L’ANGLETERRE dans son unité, l'Amérique, dans son systême de fédération, présentent à nos regards deux beaux modèles de Gouvernement.
L'Angleterre nous apprend, comment une Monarchie héréditaire peut être maintenue, sans inspirer de défiance aux amis de la liberté. L'Amérique, comment un vaste Continent peut être soumis aux formes Républicaines, sans donner d'inquiétude aux amis de l'ordre public.
L'Angleterre nous apprend de quelle manière un seul Pouvoir Exécutif peut, sans le secours du despotisme, affiner, dans un grand État, l'action régulière de l'Administration. L'Amérique, comment une diversité [p.58] de Pouvoirs Souverains, peuvent atteindre au même but sans confusion.
L'Angleterre nous apprend, de quelle manière un petit nombre de grands ressorts peuvent être contenus dans leurs mouvemens. L'Amérique, comment un grand nombre de petits ressorts peuvent être unis pour composer une seule force.
L'Angleterre nous apprend, de quelle manière l'unité d'intérêt, peut être le résultat des inégalités de rang dans la société. L'Amérique, comment cette unité peut se concilier avec les inégalités de force dans une fédération politique.

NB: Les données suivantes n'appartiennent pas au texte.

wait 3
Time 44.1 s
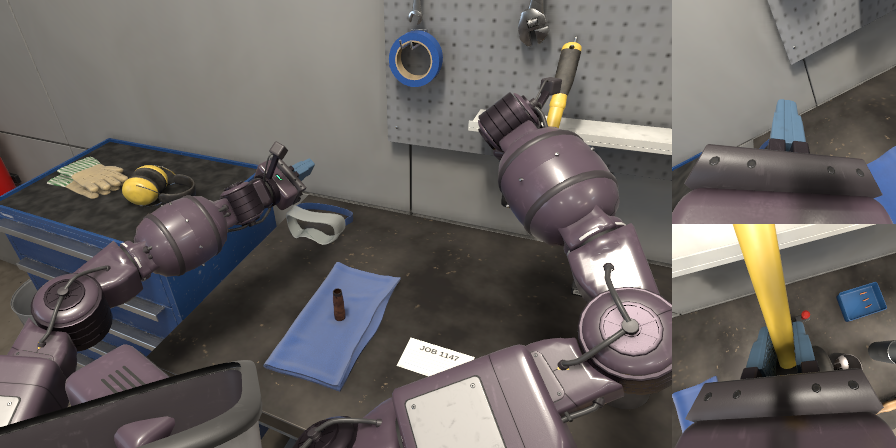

L'Angleterre nous apprend, comment l'âge avancé d'une Nation, peut se concilier avec le maintien des mœurs politiques. L'Amérique, comment on peut prolonger la jeunesse d'un Peuple & le garantir long-temps des réductions les plus dangereuses.
L'Angleterre nous apprend, de quelle manière on peut faire sortir, d'un seul foyer de lumières, toutes les connoissances nécessaires [p.59] au bonheur d'une Nation. L'Amérique, comment on peut tendre à la perfection, par la subdivision des discussions politiques.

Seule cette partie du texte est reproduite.